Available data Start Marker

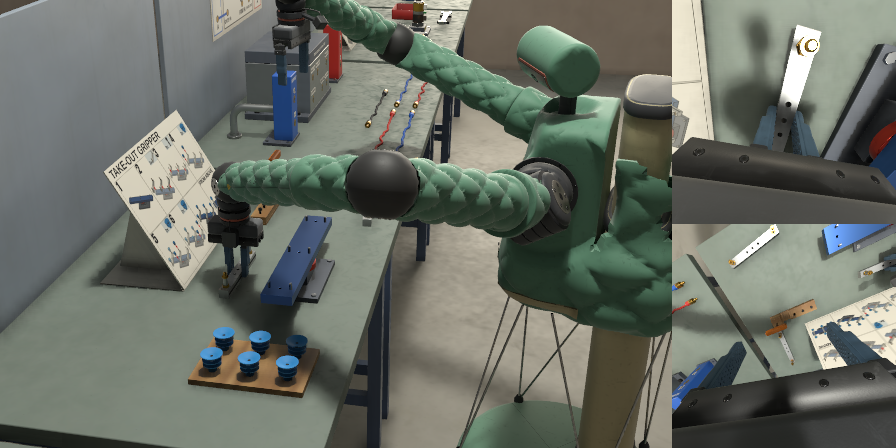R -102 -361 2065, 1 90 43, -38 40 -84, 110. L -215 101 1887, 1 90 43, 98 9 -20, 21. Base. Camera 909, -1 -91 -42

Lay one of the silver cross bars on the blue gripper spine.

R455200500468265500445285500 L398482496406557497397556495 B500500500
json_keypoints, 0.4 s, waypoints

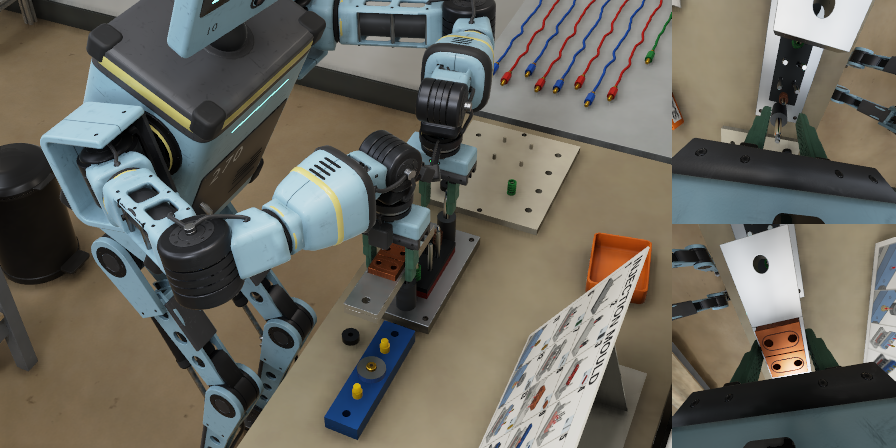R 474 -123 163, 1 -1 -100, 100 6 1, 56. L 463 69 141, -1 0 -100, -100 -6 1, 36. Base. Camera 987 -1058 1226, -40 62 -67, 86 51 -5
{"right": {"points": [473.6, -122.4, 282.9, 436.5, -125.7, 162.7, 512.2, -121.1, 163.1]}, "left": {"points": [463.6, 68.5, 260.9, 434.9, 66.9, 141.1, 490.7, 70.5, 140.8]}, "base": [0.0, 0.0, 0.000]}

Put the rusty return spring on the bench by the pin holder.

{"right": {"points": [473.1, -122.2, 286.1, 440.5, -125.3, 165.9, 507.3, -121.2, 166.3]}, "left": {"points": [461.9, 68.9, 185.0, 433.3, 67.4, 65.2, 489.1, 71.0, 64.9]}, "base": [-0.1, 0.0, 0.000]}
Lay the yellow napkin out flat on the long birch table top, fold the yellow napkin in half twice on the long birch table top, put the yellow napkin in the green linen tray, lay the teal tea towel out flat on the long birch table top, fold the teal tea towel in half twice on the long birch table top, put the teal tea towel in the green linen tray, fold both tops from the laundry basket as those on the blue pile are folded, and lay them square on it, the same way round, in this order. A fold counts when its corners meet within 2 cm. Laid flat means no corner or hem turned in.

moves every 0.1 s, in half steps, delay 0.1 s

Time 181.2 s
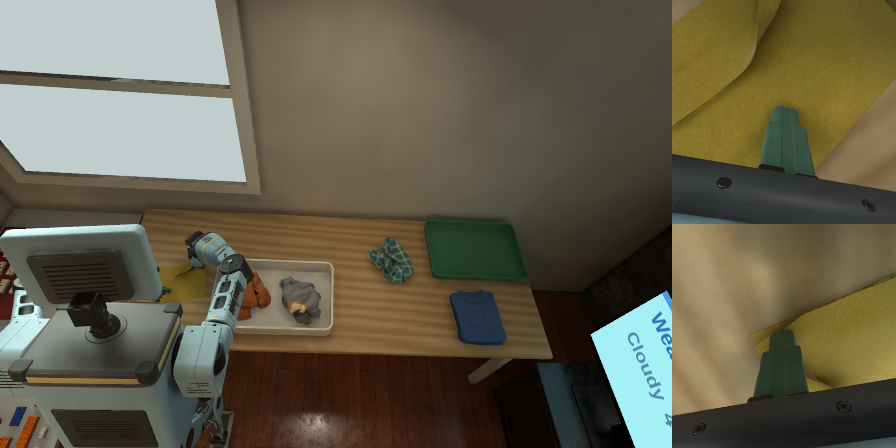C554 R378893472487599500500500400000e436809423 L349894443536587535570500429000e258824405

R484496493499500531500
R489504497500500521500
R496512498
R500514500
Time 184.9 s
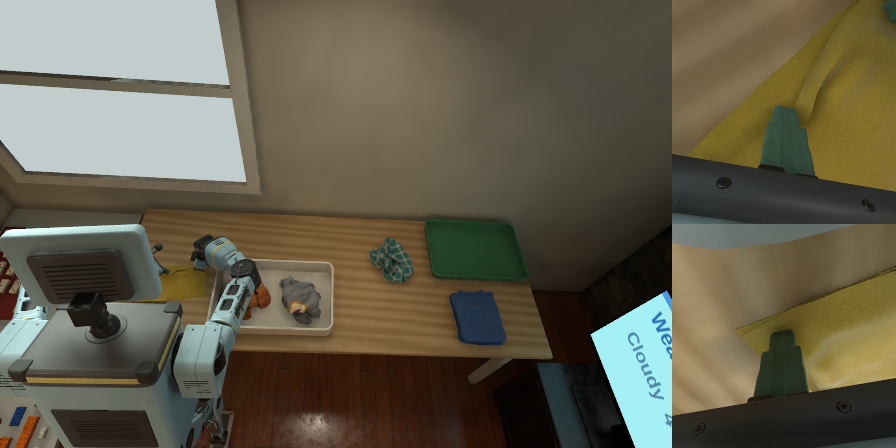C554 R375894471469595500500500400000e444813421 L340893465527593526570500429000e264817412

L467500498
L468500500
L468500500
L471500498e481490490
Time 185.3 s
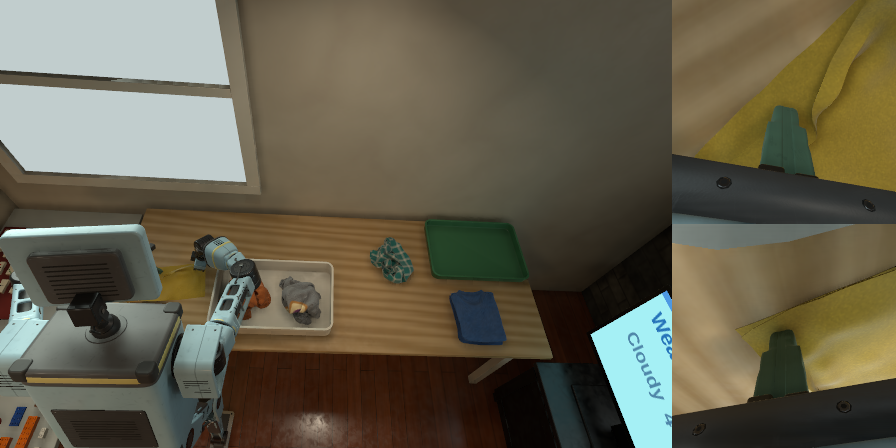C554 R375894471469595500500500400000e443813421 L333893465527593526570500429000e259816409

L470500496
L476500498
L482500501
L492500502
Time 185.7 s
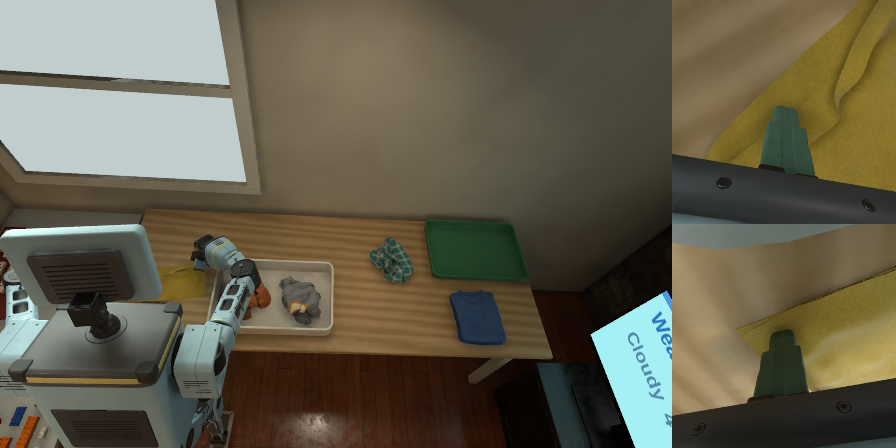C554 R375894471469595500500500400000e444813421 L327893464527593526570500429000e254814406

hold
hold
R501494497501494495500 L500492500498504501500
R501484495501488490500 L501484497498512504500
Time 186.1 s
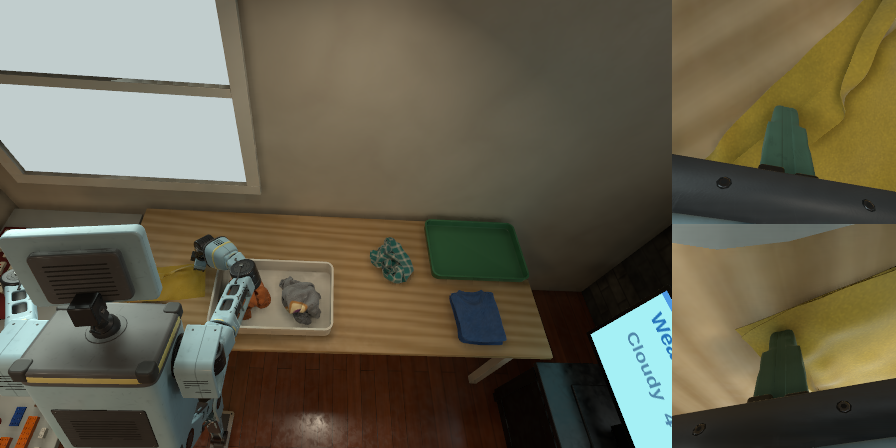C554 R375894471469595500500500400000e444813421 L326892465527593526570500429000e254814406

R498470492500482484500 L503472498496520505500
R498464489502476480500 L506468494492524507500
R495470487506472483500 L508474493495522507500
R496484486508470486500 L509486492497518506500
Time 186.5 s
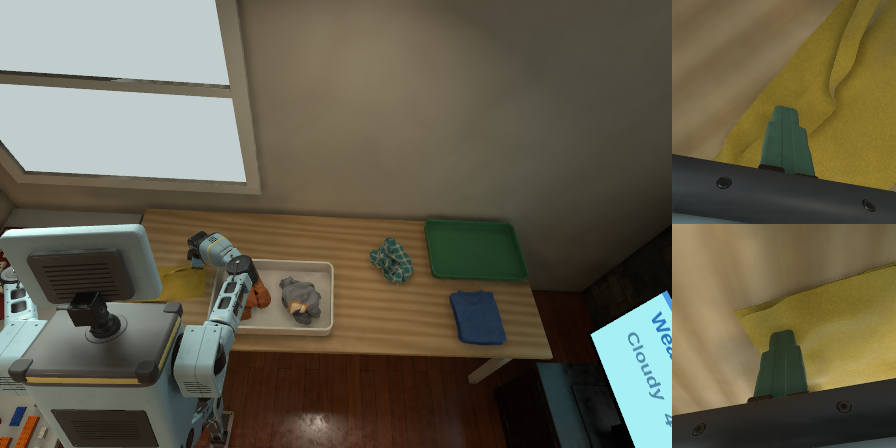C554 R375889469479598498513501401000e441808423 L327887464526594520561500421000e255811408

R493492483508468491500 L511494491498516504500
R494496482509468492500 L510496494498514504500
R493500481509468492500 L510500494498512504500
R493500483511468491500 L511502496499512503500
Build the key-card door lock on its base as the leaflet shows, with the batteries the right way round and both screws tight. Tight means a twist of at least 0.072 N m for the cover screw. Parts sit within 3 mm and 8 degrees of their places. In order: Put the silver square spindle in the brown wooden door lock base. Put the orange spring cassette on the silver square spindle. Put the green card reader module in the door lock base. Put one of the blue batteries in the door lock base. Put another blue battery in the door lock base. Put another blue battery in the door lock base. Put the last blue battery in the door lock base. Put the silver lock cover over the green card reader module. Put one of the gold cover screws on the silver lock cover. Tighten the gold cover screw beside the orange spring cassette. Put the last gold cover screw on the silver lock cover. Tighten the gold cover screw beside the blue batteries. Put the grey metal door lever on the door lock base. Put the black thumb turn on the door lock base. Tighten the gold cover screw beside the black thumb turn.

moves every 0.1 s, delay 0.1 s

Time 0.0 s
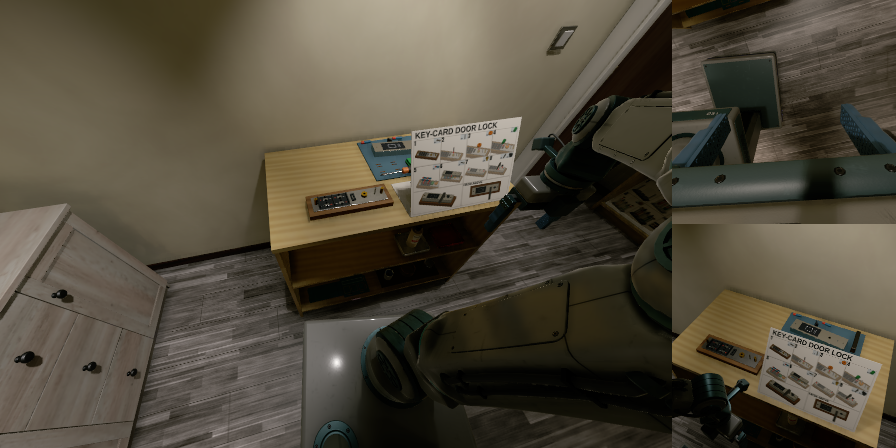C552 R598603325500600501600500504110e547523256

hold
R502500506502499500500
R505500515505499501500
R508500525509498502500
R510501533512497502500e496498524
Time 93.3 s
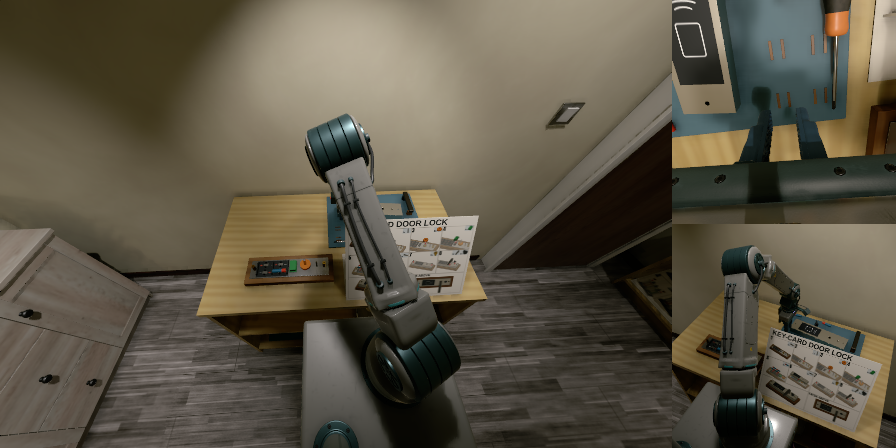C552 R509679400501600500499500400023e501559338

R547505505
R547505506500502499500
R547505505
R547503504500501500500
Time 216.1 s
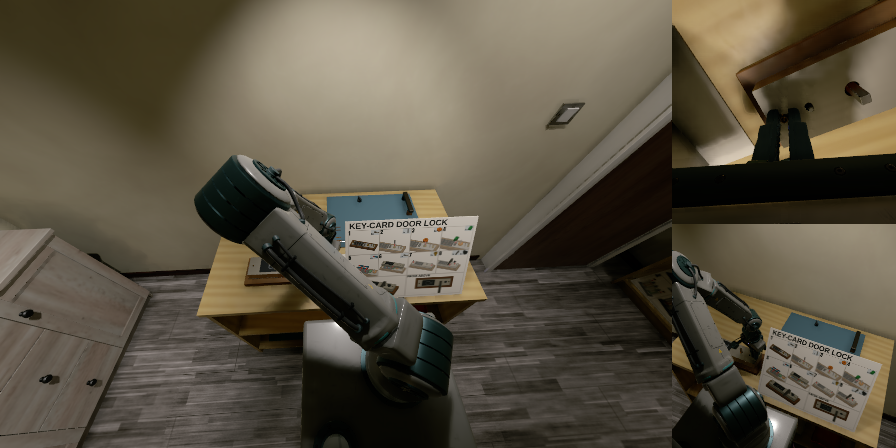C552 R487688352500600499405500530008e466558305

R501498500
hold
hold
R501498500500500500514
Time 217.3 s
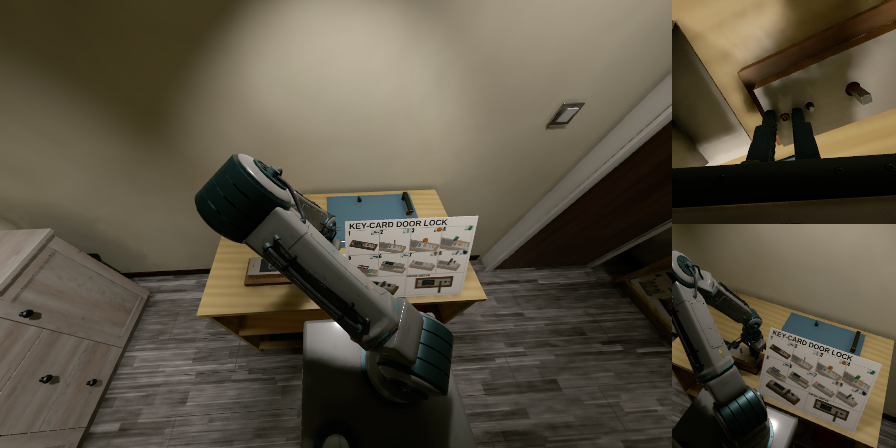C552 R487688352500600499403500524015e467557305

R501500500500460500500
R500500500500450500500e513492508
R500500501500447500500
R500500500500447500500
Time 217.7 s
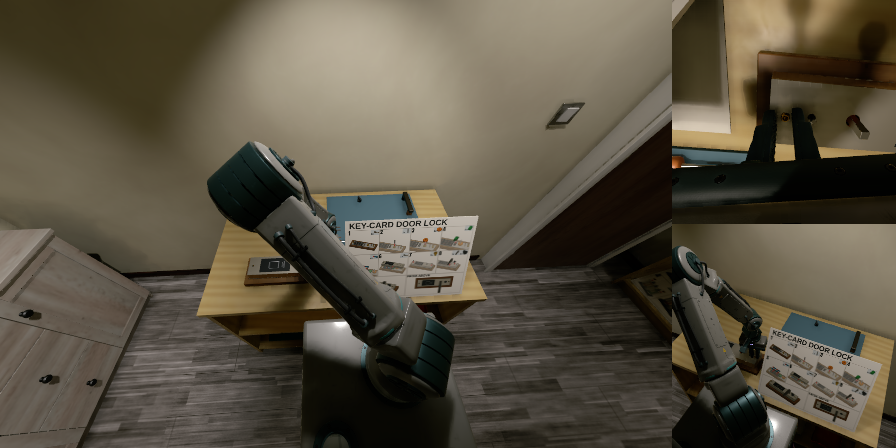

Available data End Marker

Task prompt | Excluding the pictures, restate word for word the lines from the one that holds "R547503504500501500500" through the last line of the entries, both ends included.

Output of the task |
R547503504500501500500
Time 216.1 s
C552 R487688352500600499405500530008e466558305

R501498500
hold
hold
R501498500500500500514
Time 217.3 s
C552 R487688352500600499403500524015e467557305

R501500500500460500500
R500500500500450500500e513492508
R500500501500447500500
R500500500500447500500
Time 217.7 s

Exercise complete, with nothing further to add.